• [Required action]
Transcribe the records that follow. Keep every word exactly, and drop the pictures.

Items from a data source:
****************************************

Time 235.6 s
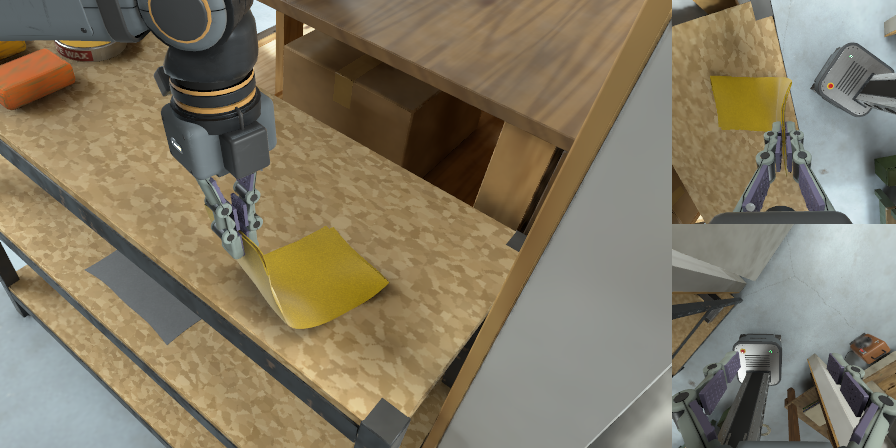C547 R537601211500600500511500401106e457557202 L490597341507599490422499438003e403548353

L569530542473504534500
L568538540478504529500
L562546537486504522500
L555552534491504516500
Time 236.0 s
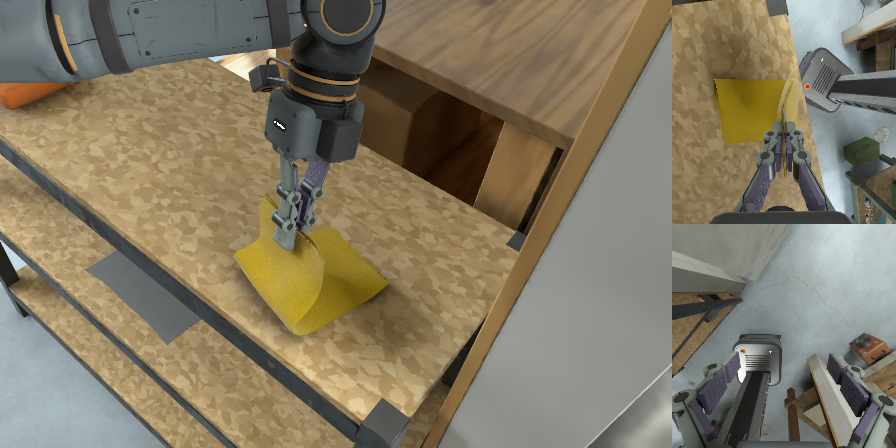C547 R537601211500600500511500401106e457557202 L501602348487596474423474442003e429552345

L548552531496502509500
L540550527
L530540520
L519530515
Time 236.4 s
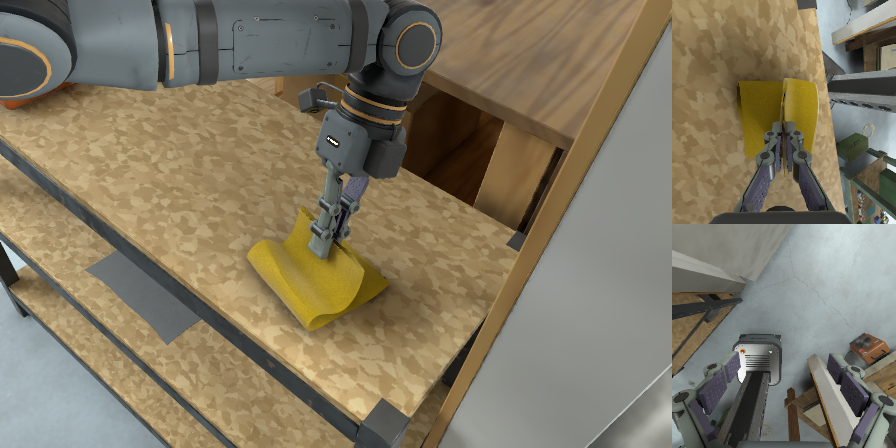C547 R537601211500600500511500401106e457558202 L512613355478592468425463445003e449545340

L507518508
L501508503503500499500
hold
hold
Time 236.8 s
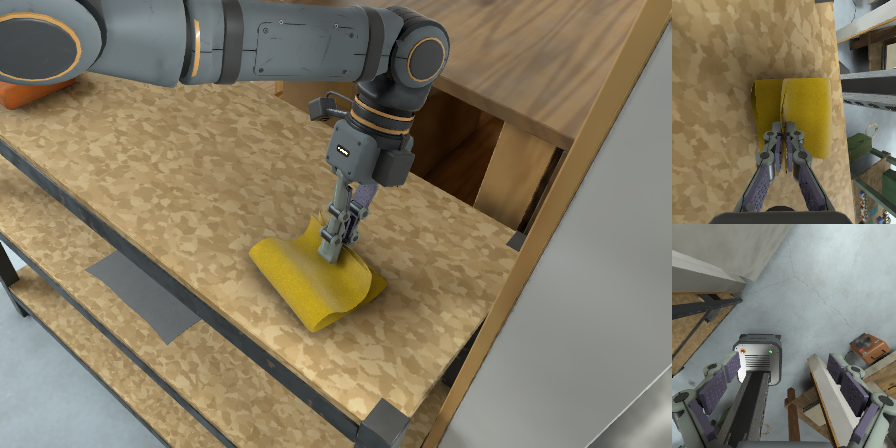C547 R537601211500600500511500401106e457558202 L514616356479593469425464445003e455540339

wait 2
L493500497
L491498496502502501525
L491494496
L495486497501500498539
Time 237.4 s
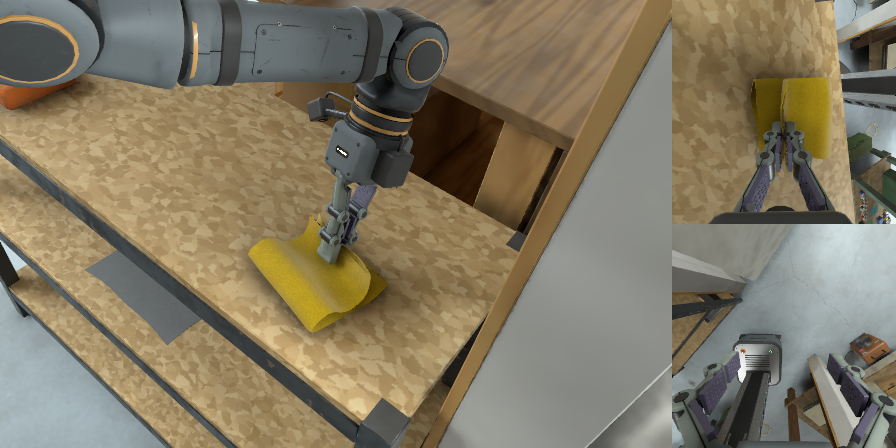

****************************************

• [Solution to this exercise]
Time 235.6 s
C547 R537601211500600500511500401106e457557202 L490597341507599490422499438003e403548353

L569530542473504534500
L568538540478504529500
L562546537486504522500
L555552534491504516500
Time 236.0 s
C547 R537601211500600500511500401106e457557202 L501602348487596474423474442003e429552345

L548552531496502509500
L540550527
L530540520
L519530515
Time 236.4 s
C547 R537601211500600500511500401106e457558202 L512613355478592468425463445003e449545340

L507518508
L501508503503500499500
hold
hold
Time 236.8 s
C547 R537601211500600500511500401106e457558202 L514616356479593469425464445003e455540339

wait 2
L493500497
L491498496502502501525
L491494496
L495486497501500498539
Time 237.4 s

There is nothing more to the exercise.